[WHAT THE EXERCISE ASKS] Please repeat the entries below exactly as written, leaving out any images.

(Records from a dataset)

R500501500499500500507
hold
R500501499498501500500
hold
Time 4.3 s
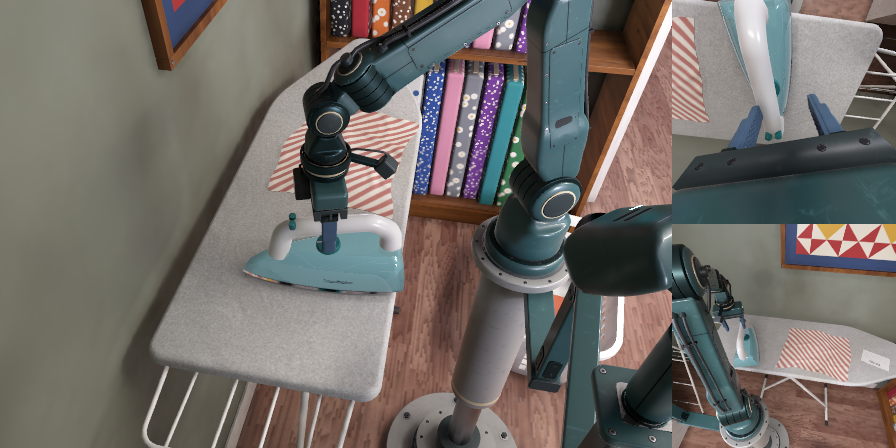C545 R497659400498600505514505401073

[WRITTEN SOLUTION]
R500501500499500500507
hold
R500501499498501500500
hold
Time 4.3 s
C545 R497659400498600505514505401073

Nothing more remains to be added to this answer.